RED WING, Minn. — About 100 Red Wing High School students, mostly white, staged a peaceful walk-out to protest the cancellation of a Black History Month event at which Minnesota Attorney General Keith Ellison was the scheduled guest. It was school Superintendent Bob Jaszczak who cancelled the Ellison event at the last minute. Jaszczak expressed concern that “significant disruption” might be triggered by Ellison, who is black. The walk-out was brief.
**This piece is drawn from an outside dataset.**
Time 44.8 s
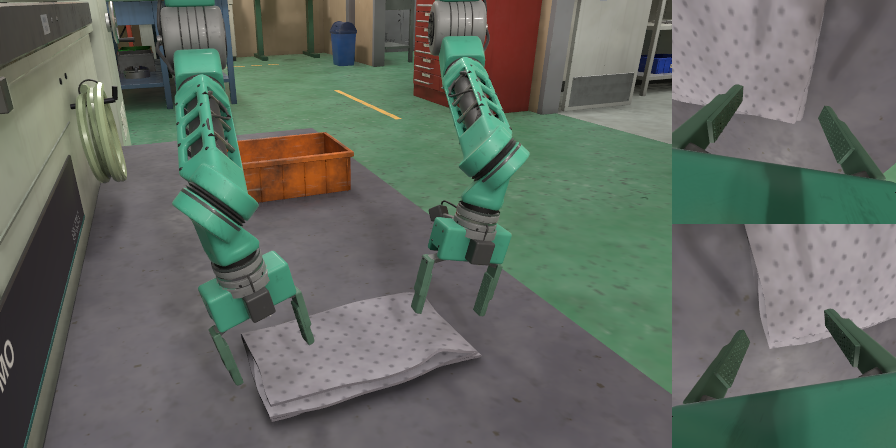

The students paraded around the flagpole. Several placards proclaimed “Black Lives Matter.” Organizers with the school’s Black Student Union said they had no idea what it was that so worried Superintendent Jaszczak about what he called “a disruption.” Police said also said they hadn’t picked up any chatter about a disruption trough their sources. The walkout came the last day of February — the finale of Black History Month.  The observation has been around since 1926 although known then as Negro History Week. The students who organized yhe walk-out said they wanted to object to “a repeated set of acts committed against our student body” but were unspecific. Their online post: “We will take a moment tomorrow at 9:45 to honor Black History Month and fight for the change we want to see in our school.”  The walk-out, they aded, was”an act made to show support of Black students, staff, community and administration.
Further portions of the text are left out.